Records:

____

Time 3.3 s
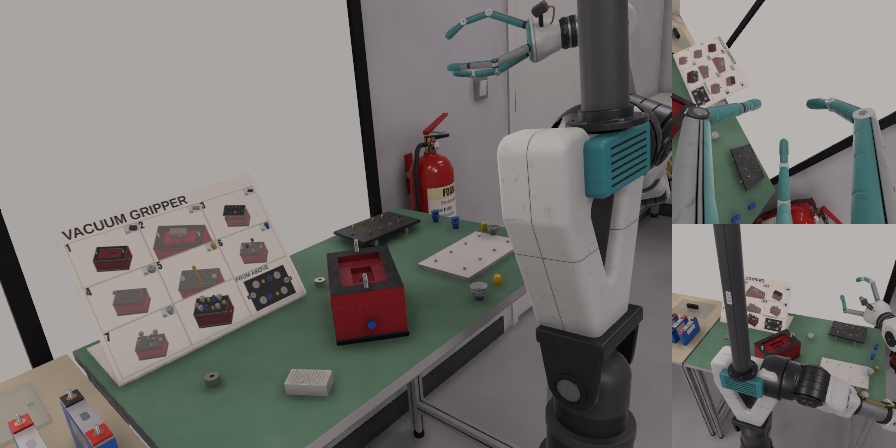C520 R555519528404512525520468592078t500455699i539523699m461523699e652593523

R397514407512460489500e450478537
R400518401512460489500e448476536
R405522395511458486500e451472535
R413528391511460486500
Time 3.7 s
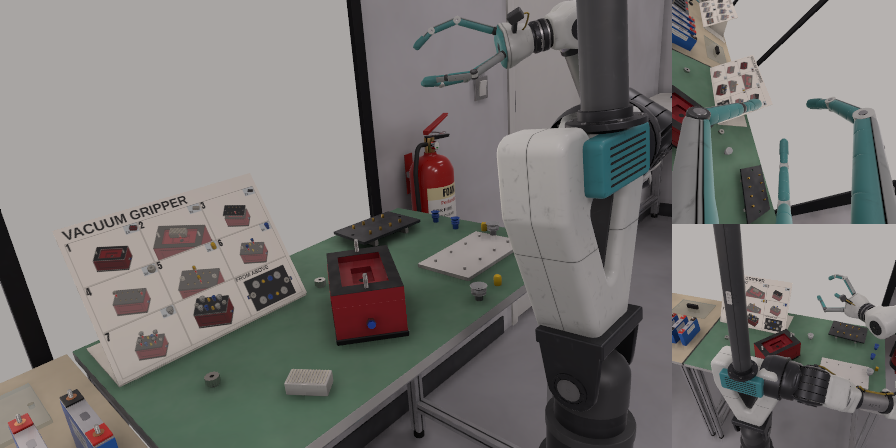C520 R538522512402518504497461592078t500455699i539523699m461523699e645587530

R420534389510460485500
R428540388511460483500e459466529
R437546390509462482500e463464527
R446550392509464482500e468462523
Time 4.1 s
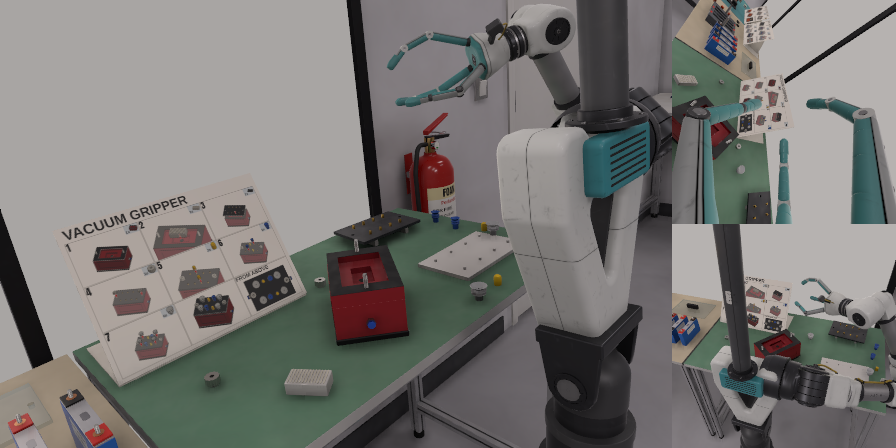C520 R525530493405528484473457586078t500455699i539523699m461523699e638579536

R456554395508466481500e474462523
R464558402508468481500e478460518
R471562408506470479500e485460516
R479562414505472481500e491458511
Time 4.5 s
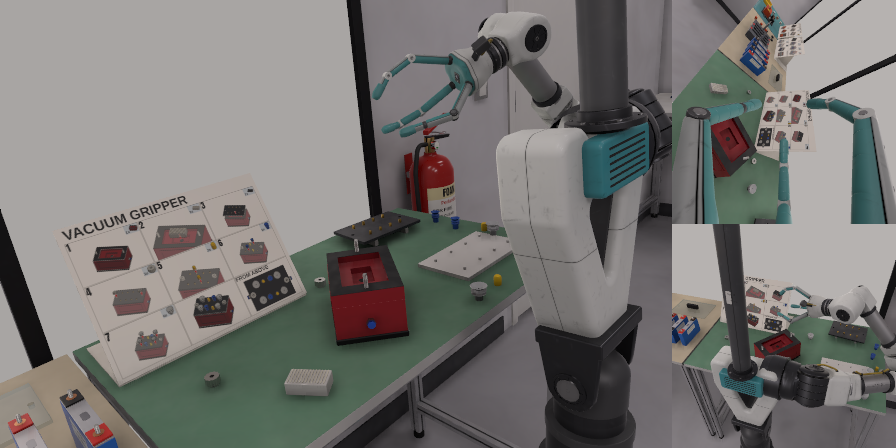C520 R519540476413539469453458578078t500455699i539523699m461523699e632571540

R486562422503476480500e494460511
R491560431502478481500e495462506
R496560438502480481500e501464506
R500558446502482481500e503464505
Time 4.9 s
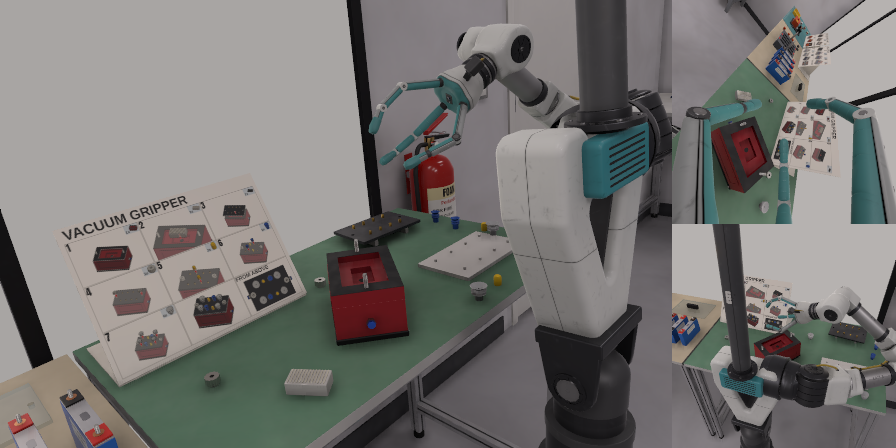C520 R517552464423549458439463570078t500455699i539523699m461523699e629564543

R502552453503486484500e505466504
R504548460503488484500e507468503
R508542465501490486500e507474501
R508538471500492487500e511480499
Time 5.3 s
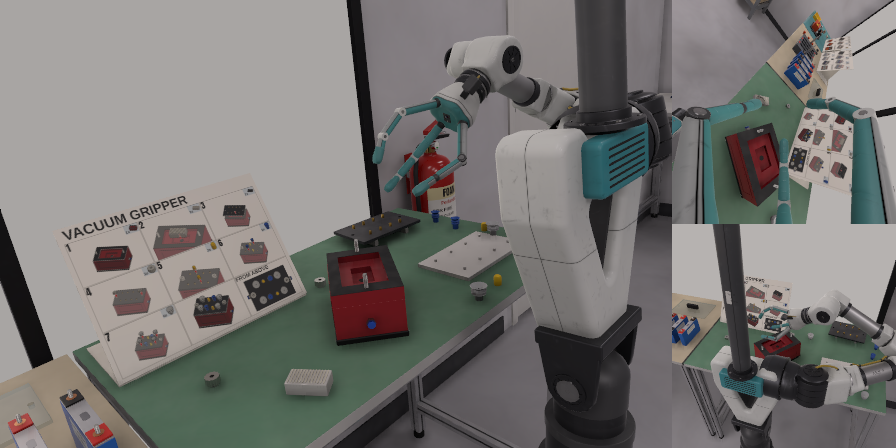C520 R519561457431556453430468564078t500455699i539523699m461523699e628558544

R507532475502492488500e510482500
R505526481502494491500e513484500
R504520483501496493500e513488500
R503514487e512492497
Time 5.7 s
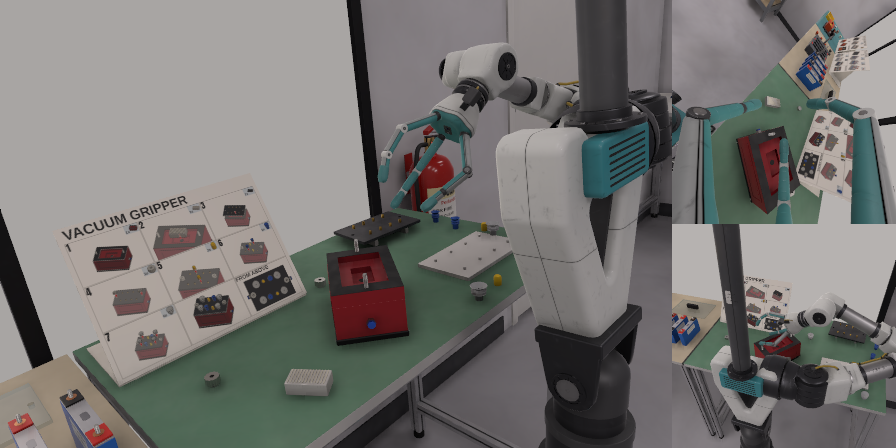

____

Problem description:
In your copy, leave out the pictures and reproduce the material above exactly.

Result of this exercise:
Time 3.3 s
C520 R555519528404512525520468592078t500455699i539523699m461523699e652593523

R397514407512460489500e450478537
R400518401512460489500e448476536
R405522395511458486500e451472535
R413528391511460486500
Time 3.7 s
C520 R538522512402518504497461592078t500455699i539523699m461523699e645587530

R420534389510460485500
R428540388511460483500e459466529
R437546390509462482500e463464527
R446550392509464482500e468462523
Time 4.1 s
C520 R525530493405528484473457586078t500455699i539523699m461523699e638579536

R456554395508466481500e474462523
R464558402508468481500e478460518
R471562408506470479500e485460516
R479562414505472481500e491458511
Time 4.5 s
C520 R519540476413539469453458578078t500455699i539523699m461523699e632571540

R486562422503476480500e494460511
R491560431502478481500e495462506
R496560438502480481500e501464506
R500558446502482481500e503464505
Time 4.9 s
C520 R517552464423549458439463570078t500455699i539523699m461523699e629564543

R502552453503486484500e505466504
R504548460503488484500e507468503
R508542465501490486500e507474501
R508538471500492487500e511480499
Time 5.3 s
C520 R519561457431556453430468564078t500455699i539523699m461523699e628558544

R507532475502492488500e510482500
R505526481502494491500e513484500
R504520483501496493500e513488500
R503514487e512492497
Time 5.7 s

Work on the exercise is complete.